В 1860-е годы в Малом театре появился новый роскошный занавес, вместо масляных ламп на крюках в зрительном зале засияли газовые рожки, из Парижа выписали люстру, в которой можно было по надобности усиливать и ослаблять свет… А искусство актеров не только не двинулось вперед, но пошло вспять. В труппе начались недовольства. Пров Садовский в 1863 году объявил, что уходит из театра. Его едва уговорили остаться.
Преемником Верстовского первые годы был Леонид Федорович Львов, брат сочинителя гимна «Боже, царя храни». Сам музыкант, он увлекался оперой, заботился об улучшении постановочной части. Репертуаром ведал при нем водевилист князь Г. М. Кугушев, получивший прозвище «пуховая перина»… наверное, уж не за избыток энергии. Человек светский, пустоватый, безвольный, он не симпатизировал пьесам «с зипунами», и положение Островского в театре стало более шатким: он уже не приходил сюда, как прежде, на все репетиции, за делом и без дела, будто в родной дом. Его отвращала некомпетентность начальства: по уму, образованию и благовоспитанности чиновники конторы стояли теперь много ниже артистов.
«Дворянин, кандидат Московского университета, – возмущался Островский, – покойный В. И. Родиславский отвратительно унижался перед театр[альным] начальством и, служа в театр[альной] конторе при Л. Ф. Львове, доводил свое холопство до высших степеней цинизма. Про него известен следующий анекдот: Львов, сидя в своем кабинете, где был и Родиславский, и желая позвать смотрителя за сборами Малого театра Киля, громко закричал: “Киль!” Родиславский, которому показалось, что Львов закричал ему, как легавой собаке “пиль!”, вскочил с места и заметался по кабинету, ища предмета, который требовалось подать Львову, как поноску. Для всех, не знавших коротко Родиславского, этот анекдот должен показаться совершенно невероятным; но из лиц, близко знакомых с покойным Вл. Ив., немногие усомнятся в его правдивости»[579]

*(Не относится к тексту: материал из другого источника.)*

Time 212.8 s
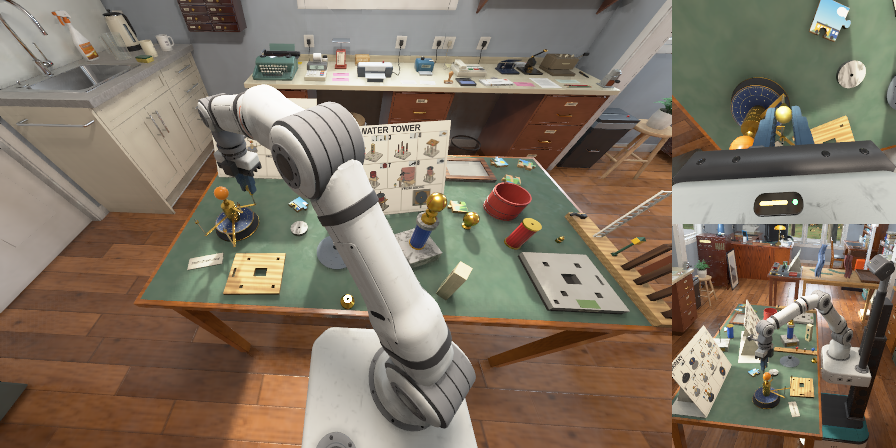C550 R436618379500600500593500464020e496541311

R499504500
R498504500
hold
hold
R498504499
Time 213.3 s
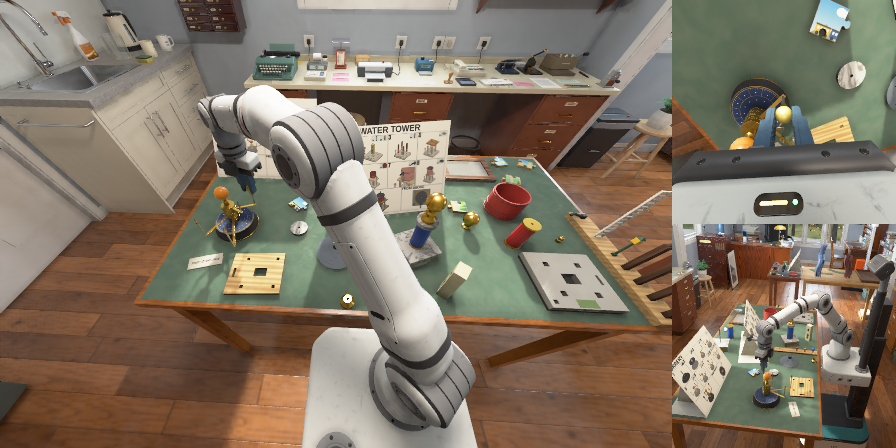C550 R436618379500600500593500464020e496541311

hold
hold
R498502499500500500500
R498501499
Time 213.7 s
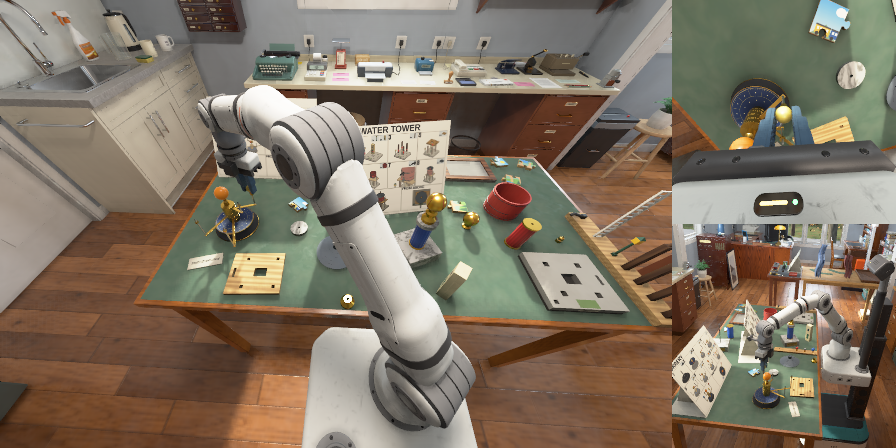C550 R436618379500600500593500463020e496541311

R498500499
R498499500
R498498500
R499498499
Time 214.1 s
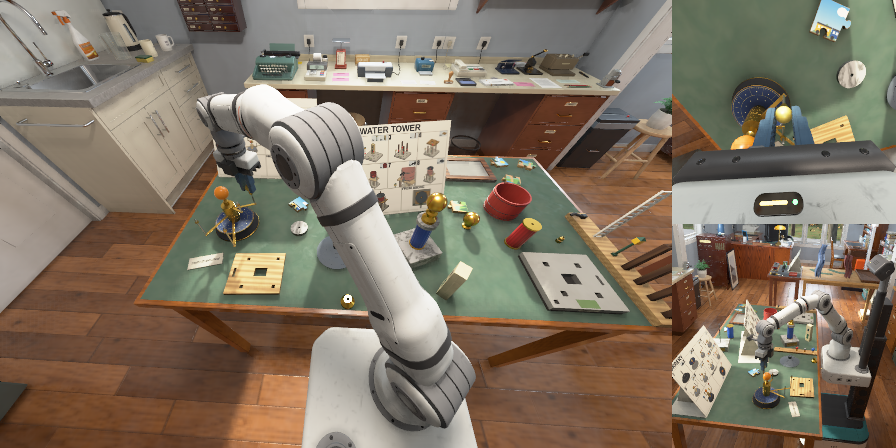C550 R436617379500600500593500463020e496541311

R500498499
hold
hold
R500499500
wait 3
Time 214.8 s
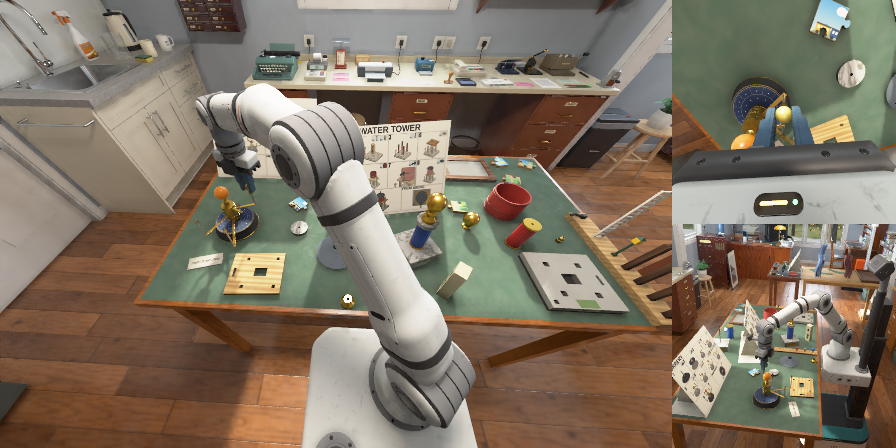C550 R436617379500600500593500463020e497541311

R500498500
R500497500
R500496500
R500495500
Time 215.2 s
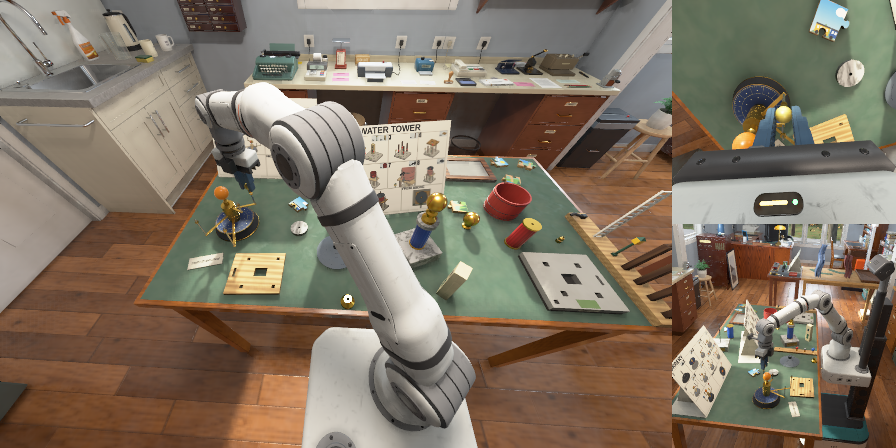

.Львов был снят после неожиданной ревизии, обнаружившей большие прорехи в театральном бюджете, – он щедро субсидировал пышные оперные постановки. Но когда он ушел, и о нем пожалели, потому что на смену ему шла уже вовсе случайная чиновничья мелкота. То, с чем раньше управлялся один Верстовский с немногими помощниками, было поделено между чиновниками разных рангов. Управляющие и контролирующие лица плодились как грибы в сырую погоду.
…Сухой и корректный Н. И. Пельт в золотых очках, с зализанными волосами, тщеславный и черствый человек, насадивший в театре стиль докладных, рапортов, циркуляров, всю премудрость строгой отчетности, при которой испаряется художественная суть дела.
…Красавчик В. П. Бегичев, светский лев с обворожительной внешностью, бархатистыми голубыми глазами, сводившими с ума дам; он любил, чтобы актеры развлекали его анекдотами.
…Л. Обер – старый николаевский бюрократ.
«Закружились бесы разны, словно листья в октябре…» Теперь чиновники назначались в театр со стороны, по случайной светской рекомендации, оттого, что надо пристроить человечка, в рассуждении, что уж чем-чем, а театром может управлять всякий: кто не бывал на спектаклях и не судил игру актеров?
Художественный элемент в управлении театрами был заменен чиновническим, подводил итог этим переменам на московской сцене Островский и перечислял тех «специалистов», с которыми ему теперь приходилось иметь дело:
«После Верстовского вступил в управление художественной частью сначала чиновник упраздненного казенного лосиного завода Пороховщиков, потом служивший в театральной конторе переводчиком для перевода контрактов с иностранцами Пэльт, потом смотритель дома Благородного собрания Бегичев и, наконец, служащий конторщиком на железной дороге Погожев…»[580]
Вчера еще свалившийся с потолка и растерянно озиравшийся в театральных зеркалах чиновник на другой же день, слегка оправившись от первого испуга, составлял репертуар и учил актеров играть. Островский должен был появляться теперь на репетициях своих пьес украдкой, а на представления чужих пьес вовсе перестал ходить.
Когда случилась неприятность с «Самозванцем», Островский написал письмо министру двора Адлербергу, пытаясь по праву справедливости испросить постановку в Москве, раз уж Петербург для него потерян, и после долгих проволочек добился разрешения. Но радости победы не испытал.
В сокрушенном состоянии духа от постоянных трений с чиновниками, запретов, неудач и полуудач, он написал в сентябре 1866 года горестное письмо Бурдину, в котором уже вторично, и на этот раз более решительно, заявлял о своем намерении расстаться со сценой.